Regulator was right to bring James Hardie case to court

Letter by ASIC Chairman, Tony D’Aloisio, published in the Australian Financial Review, p43 on Wednesday 22 December 2010

I wish to correct errors in your editorial “ASIC culture under a cloud” (December 20). These are:

  1. That ASIC erred in bringing proceedings for breach of s180 (1) of the Corporations Act against the non-executive directors. The draft ASX market release was misleading (both the trial judge and Court of Appeal held that). There was a clear case to answer on the approval of the release which was in the public interest to bring. No error of judgment was made by ASIC in bringing these proceedings.

  2. That ASIC was ‘sneaky’ in conducting its case. This is incorrect and is not what the Court of Appeal said. As I have explained in detail in an opinion piece which is available on our website. ASIC has at all times complied with the Model Litigant rules.
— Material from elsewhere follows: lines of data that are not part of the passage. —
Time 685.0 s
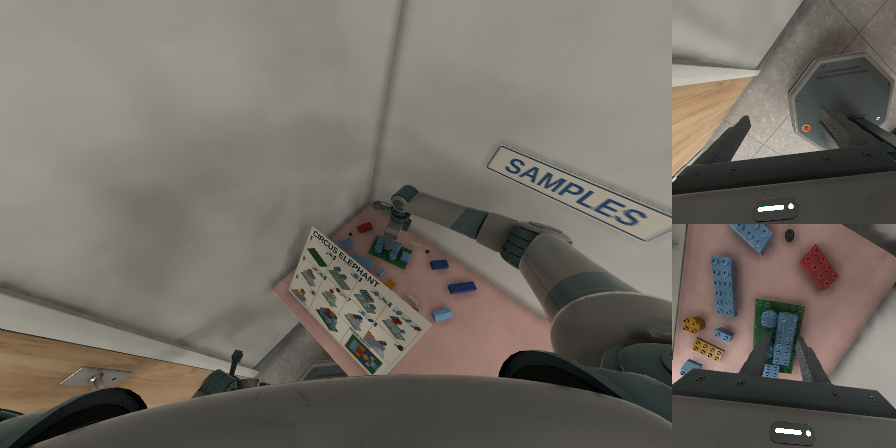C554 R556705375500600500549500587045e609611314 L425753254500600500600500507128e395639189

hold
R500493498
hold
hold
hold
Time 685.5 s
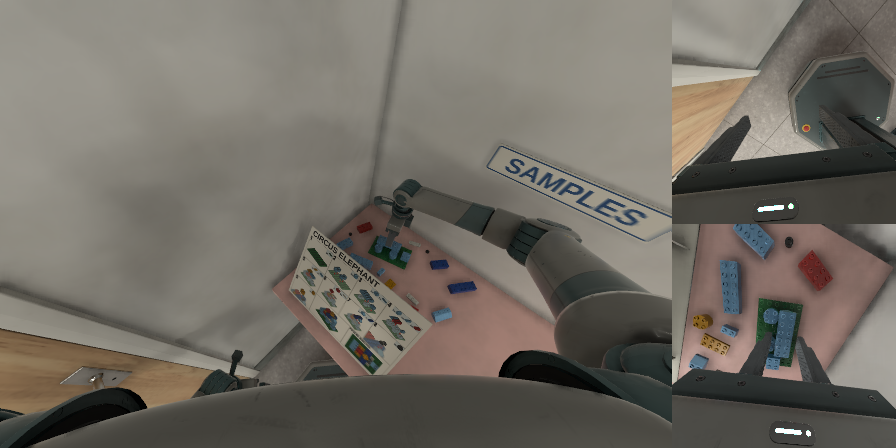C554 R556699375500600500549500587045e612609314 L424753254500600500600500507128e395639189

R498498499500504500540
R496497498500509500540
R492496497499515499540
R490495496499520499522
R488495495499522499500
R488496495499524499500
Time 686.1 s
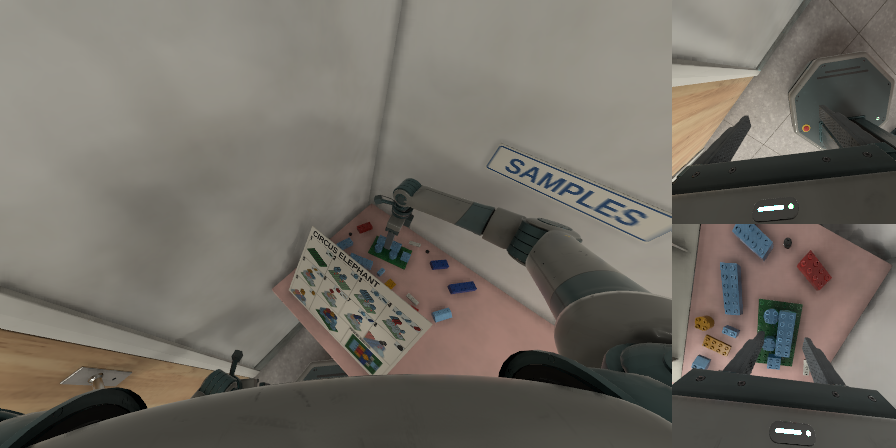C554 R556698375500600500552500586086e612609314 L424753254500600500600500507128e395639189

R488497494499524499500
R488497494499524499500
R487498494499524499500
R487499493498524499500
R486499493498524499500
In essence we played by the rules as they existed before the Court of Appeal’s ruling. We did not understand that the law required us to call the legal adviser. We did make his draft statement available to all defendants.
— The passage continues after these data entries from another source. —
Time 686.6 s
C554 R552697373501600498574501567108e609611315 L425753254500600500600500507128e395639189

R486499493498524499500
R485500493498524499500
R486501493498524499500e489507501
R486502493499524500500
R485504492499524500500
  3. It is not correct to say that after the James Hardie case we would push the regulatory rules to the limit against directors. I have said that ASIC’s job is to enforce the law as is given to it by Parliament. When asked if we would seek changes to the law, I have said we will only go to Parliament for additional powers after we have shown that we have pushed the existing regulatory regime to the limit. In other words, not to seek to add new laws until policy deficiencies are shown in existing laws. What I have also said is that litigation is fraught with risk. Win or lose, ASIC needs to be prepared to bring actions where there is a case to answer and which are in the public interest.

  4. The comment that ASIC has let its “crusading zeal cloud its judgment” is incorrect. ASIC carefully considers each action it takes on and it has in place significant checks and balances in the decision making process including full Commission approval for major matters.

The editorial concluded by saying that ASIC must pursue directors for substantive failings and ASIC is entitled to test the boundaries of the law on directors’ duties. Where there is a case to answer, we agree and we do! We have in the James Hardie case.